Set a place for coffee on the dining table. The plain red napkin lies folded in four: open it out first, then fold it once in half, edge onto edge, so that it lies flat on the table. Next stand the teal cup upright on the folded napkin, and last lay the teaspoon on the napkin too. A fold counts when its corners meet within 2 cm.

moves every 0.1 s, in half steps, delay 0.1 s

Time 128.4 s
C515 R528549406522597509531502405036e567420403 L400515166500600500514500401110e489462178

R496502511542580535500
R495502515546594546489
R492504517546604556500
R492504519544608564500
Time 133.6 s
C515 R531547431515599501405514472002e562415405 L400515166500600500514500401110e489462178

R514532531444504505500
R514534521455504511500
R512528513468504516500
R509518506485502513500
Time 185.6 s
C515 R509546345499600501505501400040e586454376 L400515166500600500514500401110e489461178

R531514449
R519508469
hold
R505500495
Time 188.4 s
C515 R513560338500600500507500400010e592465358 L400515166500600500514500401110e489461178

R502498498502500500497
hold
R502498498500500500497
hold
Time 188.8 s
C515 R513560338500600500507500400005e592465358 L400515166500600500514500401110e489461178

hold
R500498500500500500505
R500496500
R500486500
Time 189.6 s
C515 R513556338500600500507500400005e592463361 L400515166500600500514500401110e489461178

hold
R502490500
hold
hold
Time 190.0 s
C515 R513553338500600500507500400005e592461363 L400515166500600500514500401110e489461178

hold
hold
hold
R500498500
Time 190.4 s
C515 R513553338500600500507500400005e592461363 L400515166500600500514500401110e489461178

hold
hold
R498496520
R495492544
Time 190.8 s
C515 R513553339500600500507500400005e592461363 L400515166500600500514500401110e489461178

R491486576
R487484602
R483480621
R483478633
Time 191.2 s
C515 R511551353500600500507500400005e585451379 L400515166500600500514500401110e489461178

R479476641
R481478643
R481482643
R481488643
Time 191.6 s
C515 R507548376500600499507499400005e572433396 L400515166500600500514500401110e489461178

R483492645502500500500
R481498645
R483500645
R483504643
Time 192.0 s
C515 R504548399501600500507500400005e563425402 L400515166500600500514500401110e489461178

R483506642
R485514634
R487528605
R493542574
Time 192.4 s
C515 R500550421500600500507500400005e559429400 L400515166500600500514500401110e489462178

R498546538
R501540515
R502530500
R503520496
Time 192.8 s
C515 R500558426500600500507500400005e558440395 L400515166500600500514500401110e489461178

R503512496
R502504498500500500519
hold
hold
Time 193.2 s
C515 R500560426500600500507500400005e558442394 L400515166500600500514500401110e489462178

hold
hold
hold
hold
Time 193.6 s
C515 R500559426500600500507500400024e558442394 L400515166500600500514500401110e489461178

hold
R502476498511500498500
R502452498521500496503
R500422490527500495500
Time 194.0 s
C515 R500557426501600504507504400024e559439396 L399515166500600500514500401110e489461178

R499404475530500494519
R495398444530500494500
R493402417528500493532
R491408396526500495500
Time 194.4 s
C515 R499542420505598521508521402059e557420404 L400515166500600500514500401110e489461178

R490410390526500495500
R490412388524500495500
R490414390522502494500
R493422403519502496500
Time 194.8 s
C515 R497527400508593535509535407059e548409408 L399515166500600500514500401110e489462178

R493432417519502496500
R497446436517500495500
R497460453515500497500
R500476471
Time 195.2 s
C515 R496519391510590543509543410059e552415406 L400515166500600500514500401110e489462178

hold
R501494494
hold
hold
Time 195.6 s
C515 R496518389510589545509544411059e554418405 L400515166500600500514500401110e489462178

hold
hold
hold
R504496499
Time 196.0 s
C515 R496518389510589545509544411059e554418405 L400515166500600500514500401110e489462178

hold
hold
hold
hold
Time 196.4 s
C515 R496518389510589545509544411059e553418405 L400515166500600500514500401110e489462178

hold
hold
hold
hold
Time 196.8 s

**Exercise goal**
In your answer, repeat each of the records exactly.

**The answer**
Set a place for coffee on the dining table. The plain red napkin lies folded in four: open it out first, then fold it once in half, edge onto edge, so that it lies flat on the table. Next stand the teal cup upright on the folded napkin, and last lay the teaspoon on the napkin too. A fold counts when its corners meet within 2 cm.

moves every 0.1 s, in half steps, delay 0.1 s

Time 128.4 s
C515 R528549406522597509531502405036e567420403 L400515166500600500514500401110e489462178

R496502511542580535500
R495502515546594546489
R492504517546604556500
R492504519544608564500
Time 133.6 s
C515 R531547431515599501405514472002e562415405 L400515166500600500514500401110e489462178

R514532531444504505500
R514534521455504511500
R512528513468504516500
R509518506485502513500
Time 185.6 s
C515 R509546345499600501505501400040e586454376 L400515166500600500514500401110e489461178

R531514449
R519508469
hold
R505500495
Time 188.4 s
C515 R513560338500600500507500400010e592465358 L400515166500600500514500401110e489461178

R502498498502500500497
hold
R502498498500500500497
hold
Time 188.8 s
C515 R513560338500600500507500400005e592465358 L400515166500600500514500401110e489461178

hold
R500498500500500500505
R500496500
R500486500
Time 189.6 s
C515 R513556338500600500507500400005e592463361 L400515166500600500514500401110e489461178

hold
R502490500
hold
hold
Time 190.0 s
C515 R513553338500600500507500400005e592461363 L400515166500600500514500401110e489461178

hold
hold
hold
R500498500
Time 190.4 s
C515 R513553338500600500507500400005e592461363 L400515166500600500514500401110e489461178

hold
hold
R498496520
R495492544
Time 190.8 s
C515 R513553339500600500507500400005e592461363 L400515166500600500514500401110e489461178

R491486576
R487484602
R483480621
R483478633
Time 191.2 s
C515 R511551353500600500507500400005e585451379 L400515166500600500514500401110e489461178

R479476641
R481478643
R481482643
R481488643
Time 191.6 s
C515 R507548376500600499507499400005e572433396 L400515166500600500514500401110e489461178

R483492645502500500500
R481498645
R483500645
R483504643
Time 192.0 s
C515 R504548399501600500507500400005e563425402 L400515166500600500514500401110e489461178

R483506642
R485514634
R487528605
R493542574
Time 192.4 s
C515 R500550421500600500507500400005e559429400 L400515166500600500514500401110e489462178

R498546538
R501540515
R502530500
R503520496
Time 192.8 s
C515 R500558426500600500507500400005e558440395 L400515166500600500514500401110e489461178

R503512496
R502504498500500500519
hold
hold
Time 193.2 s
C515 R500560426500600500507500400005e558442394 L400515166500600500514500401110e489462178

hold
hold
hold
hold
Time 193.6 s
C515 R500559426500600500507500400024e558442394 L400515166500600500514500401110e489461178

hold
R502476498511500498500
R502452498521500496503
R500422490527500495500
Time 194.0 s
C515 R500557426501600504507504400024e559439396 L399515166500600500514500401110e489461178

R499404475530500494519
R495398444530500494500
R493402417528500493532
R491408396526500495500
Time 194.4 s
C515 R499542420505598521508521402059e557420404 L400515166500600500514500401110e489461178

R490410390526500495500
R490412388524500495500
R490414390522502494500
R493422403519502496500
Time 194.8 s
C515 R497527400508593535509535407059e548409408 L399515166500600500514500401110e489462178

R493432417519502496500
R497446436517500495500
R497460453515500497500
R500476471
Time 195.2 s
C515 R496519391510590543509543410059e552415406 L400515166500600500514500401110e489462178

hold
R501494494
hold
hold
Time 195.6 s
C515 R496518389510589545509544411059e554418405 L400515166500600500514500401110e489462178

hold
hold
hold
R504496499
Time 196.0 s
C515 R496518389510589545509544411059e554418405 L400515166500600500514500401110e489462178

hold
hold
hold
hold
Time 196.4 s
C515 R496518389510589545509544411059e553418405 L400515166500600500514500401110e489462178

hold
hold
hold
hold
Time 196.8 s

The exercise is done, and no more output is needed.